In a way this is even more worrying (knowing that the Mueller report release time was widely known beforehand).
It's probably "safer" for Facebook to make the announcement with the guaranteed disruption of the Mueller report release afterwards, than it is for them to release it after the report is out, since they can't predict how long people will be focused on the report. I can imagine a conversation along the lines of what I just wrote happening at Facebook, and that's really a distirubing level of coordination to hide a serious incident.
even if they want to emulate a user, they can do so without their password. Or if doing so in a simplistic way, they can login with said user's hashed password, instead of the original plaintext.
Yes, but while "storing passwords in plaintext is bad, mkay?" is accepted in the industry, "transmitting passwords to the server is bad, mkay?" is, in fact, not accepted. It is usually considered "best practice" to transmit passwords to the server, which is obviously wrong.
That doesn't work. If you hash on the client then the hash IS the "password" and is thus sensitive info that you'd need to hash again on the server and shouldn't be stored anywhere in plain text.
While I agree with what you say, one could argue there is the additional element of protecting against user password reuse between sites.
If the client-side hash is strong enough it means that your plaintext password leak becoming a hashed password leaks at least protects the user from reuse on other sites.
I’d argue it is “best practice” to present credentials to an authentication server, and provide a token to the various user services to reduce the impact of things like over-logging.
That defeats the purpose of hashing. In your model, the hashed password is all an attacker needs to log in, so the hashed password essentially IS the password.
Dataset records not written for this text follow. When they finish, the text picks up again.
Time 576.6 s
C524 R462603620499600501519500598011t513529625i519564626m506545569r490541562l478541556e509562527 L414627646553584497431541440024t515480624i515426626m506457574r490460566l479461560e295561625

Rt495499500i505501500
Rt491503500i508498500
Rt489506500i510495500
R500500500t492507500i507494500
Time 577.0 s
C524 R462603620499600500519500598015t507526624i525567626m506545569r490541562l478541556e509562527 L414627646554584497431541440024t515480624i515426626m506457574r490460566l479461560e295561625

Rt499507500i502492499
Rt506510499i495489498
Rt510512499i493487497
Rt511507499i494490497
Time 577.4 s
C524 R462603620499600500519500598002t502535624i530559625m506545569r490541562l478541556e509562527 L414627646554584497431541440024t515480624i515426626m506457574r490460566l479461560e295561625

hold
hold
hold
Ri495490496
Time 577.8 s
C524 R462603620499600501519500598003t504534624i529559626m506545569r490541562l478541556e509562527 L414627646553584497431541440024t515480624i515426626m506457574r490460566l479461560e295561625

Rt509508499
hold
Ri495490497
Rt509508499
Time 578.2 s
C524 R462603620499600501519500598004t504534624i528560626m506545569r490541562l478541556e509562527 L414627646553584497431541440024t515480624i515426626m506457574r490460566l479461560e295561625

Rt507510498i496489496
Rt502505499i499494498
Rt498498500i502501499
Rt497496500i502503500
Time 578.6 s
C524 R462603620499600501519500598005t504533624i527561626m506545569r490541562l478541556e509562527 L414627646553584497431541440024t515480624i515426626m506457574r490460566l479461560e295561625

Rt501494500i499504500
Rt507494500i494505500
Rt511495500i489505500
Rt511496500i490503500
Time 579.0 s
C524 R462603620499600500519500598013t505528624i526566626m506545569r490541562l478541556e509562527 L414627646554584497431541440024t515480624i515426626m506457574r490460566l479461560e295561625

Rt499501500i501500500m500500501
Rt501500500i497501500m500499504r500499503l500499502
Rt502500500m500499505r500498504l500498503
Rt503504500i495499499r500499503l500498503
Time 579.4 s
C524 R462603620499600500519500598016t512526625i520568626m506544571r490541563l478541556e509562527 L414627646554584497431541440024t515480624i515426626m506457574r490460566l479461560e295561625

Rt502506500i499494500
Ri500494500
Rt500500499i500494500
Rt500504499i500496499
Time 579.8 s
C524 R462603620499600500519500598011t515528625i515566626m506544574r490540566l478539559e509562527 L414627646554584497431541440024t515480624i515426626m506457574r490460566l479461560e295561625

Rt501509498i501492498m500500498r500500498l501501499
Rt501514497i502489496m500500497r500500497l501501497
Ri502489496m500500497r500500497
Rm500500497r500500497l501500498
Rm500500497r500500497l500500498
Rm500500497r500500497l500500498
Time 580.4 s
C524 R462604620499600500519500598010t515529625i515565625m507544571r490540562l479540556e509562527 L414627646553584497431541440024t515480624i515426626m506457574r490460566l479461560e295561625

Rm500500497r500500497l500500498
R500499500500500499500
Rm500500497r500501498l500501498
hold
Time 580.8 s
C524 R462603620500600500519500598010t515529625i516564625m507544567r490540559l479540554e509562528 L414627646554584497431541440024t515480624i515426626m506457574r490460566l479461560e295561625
Thus, when you store hashed passwords, you are doing the equivalent of storing plaintext passwords.
No, because if you salt it then that password becomes unique to your website. Since users tend to reuse passwords across websites, the password becomes far less valuable if it is already salted and hashed once first before sending to the server for a second round of salting and hashing.
"Far less valuable" depends on whether access to your site is particularly valuable. If you hash passwords once on the client and twice on the server, your site itself is no more secure than if you only hashed passwords once on the server (and not on the client). If you hash passwords once on the client and once on the server, your site itself is drastically less secure. The secondary protection of shared passwords on other sites, from a narrow class of data compromise involving request logs, is not the purpose of hashing, so you have not actually contradicted my statement.
>If you hash passwords once on the client and twice on the server, your site itself is no more secure than if you only hashed passwords once on the server (and not on the client). If you hash passwords once on the client and once on the server, your site itself is drastically less secure.
What do you mean by "once" and "twice"? Are you comparing splitting the hashing cost across client and server vs. adding extra hashing cost on client?
If you do layer 7 NSM/DPI then you're most likely logging passwords. The good news is this data typically has significantly stronger controls over access logs as it's collected for secops.
Is there no penalty to them for basically lying to everyone in their initial announcement? Doing it once can be explained as they sincerely thought their original number was correct, but they have a history of doing this and there's no chance I believe now that they aren't doing this on purpose.